2. Organisational culture
Human beings are by nature gregarious. Isolation (which has little to do with loneliness) adversely affects people both mentally and physically.
Every organisation operates as a society in miniature. Physical distance removes the social barometer that normally guides our understanding of how to behave towards other people within that society.
To build a common culture, it’s necessary to share values and identify ourselves as a group. We need to gain an understanding of our colleagues’ character – their talents, tastes and fears. It’s important to generate an esprit de corps, creating a mystique unique to the organisation and aligning ourselves behind a common purpose. This is the invisible force that binds a company, and it is almost impossible to create it remotely. As strategic innovation consultant Xavier Marcet says: “Organisational culture is what happens when nobody watches.”
Ultimately, the key to a company’s health and the achievement of long-term goals lies in identity and organisational DNA.
3. Innovation
Technology, globalisation, climate change and the rise of new generations are creating new paradigms at an ever increasing rate. Disruptions lurk behind every corner and business models can soon become redundant. Businesses need to quickly grasp new realities in order to adapt, reinvent themselves and stay competitive. The COVID-19 pandemic is a brutal example.
This is why innovation has become so important to corporations. Without innovation there is no evolution; it has been scientifically proven that creation does not arise from an enlightened genius in a glass dome, but from the active exchange of ideas between people with different views. This is just as likely to happen during relaxed, casual meetings as formal brainstorming sessions.

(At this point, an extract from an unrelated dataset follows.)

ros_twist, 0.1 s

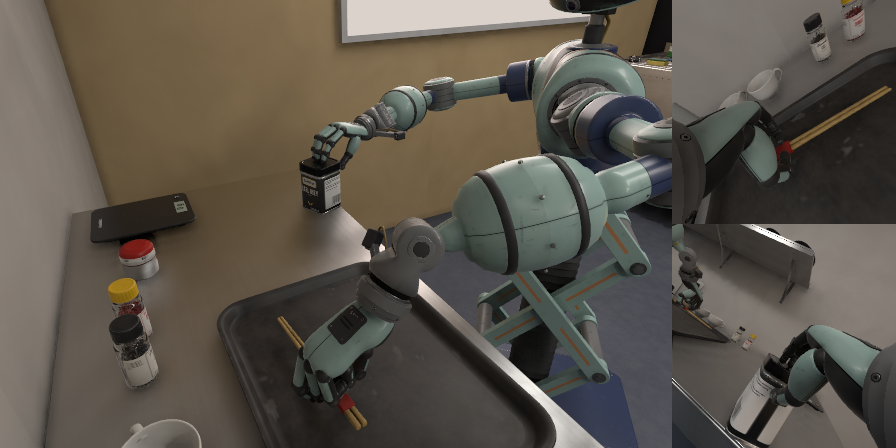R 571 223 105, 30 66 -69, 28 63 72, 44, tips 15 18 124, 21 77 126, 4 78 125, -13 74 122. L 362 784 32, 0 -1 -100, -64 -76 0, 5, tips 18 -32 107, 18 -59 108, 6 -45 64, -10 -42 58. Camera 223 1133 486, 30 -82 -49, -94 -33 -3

If we all stay at home, connecting via scheduled videoconferences with preset agendas, innovation will hardly flourish. This could mark the beginning of a company’s decline and loss of competitiveness.
A flexible future
Contract Workplaces in Latin America recently conducted a survey with more than 2,000 participants. Asked where they would choose to work when the quarantine is over, more than 83% said they wanted the flexibility to choose the place most appropriate for them.
This is why I believe the polycentric office will be the new standard for most of us in the near future. We can work from home, in the corporate office or in another kind of space – coworking spaces, cafés, libraries, satellite offices – depending on what is most appropriate and convenient. This offers numerous advantages: less commuting, lower carbon footprint, enhanced wellbeing, better work/life balance, lower costs for both companies and employees, and more agile and productive teams.
In the medium term, it is harder to predict. Today’s industries are at the mercy of constantly changing, volatile markets which make it almost impossible to define what a company’s space needs are likely to be.
Organisations will need more flexibility in terms of the square footage they will utilise to house their operations. They will also want to minimise capital costs. This makes the ‘office as a service’ model highly convenient for the times. Companies take on a ready-to-use space with maintenance as part of the service package, leaving them free to focus on operational expenditure. The space can grow or shrink according to the organisation’s needs – flexibility is the name of the game.
JLL recently reported that since 2010, the Flex Office model has been expanding in Latin America at an average rate of 23% per year. It projects that by 2030, 30% of corporate office space will operate on this basis. The trend is expected to accelerate following the COVID-19 pandemic.
To conclude, the forced experiment in home working has provided us with invaluable lessons which organisations need to absorb and capitalise on when we return to normality. Only then can we design and build a world better suited to the way we want to work.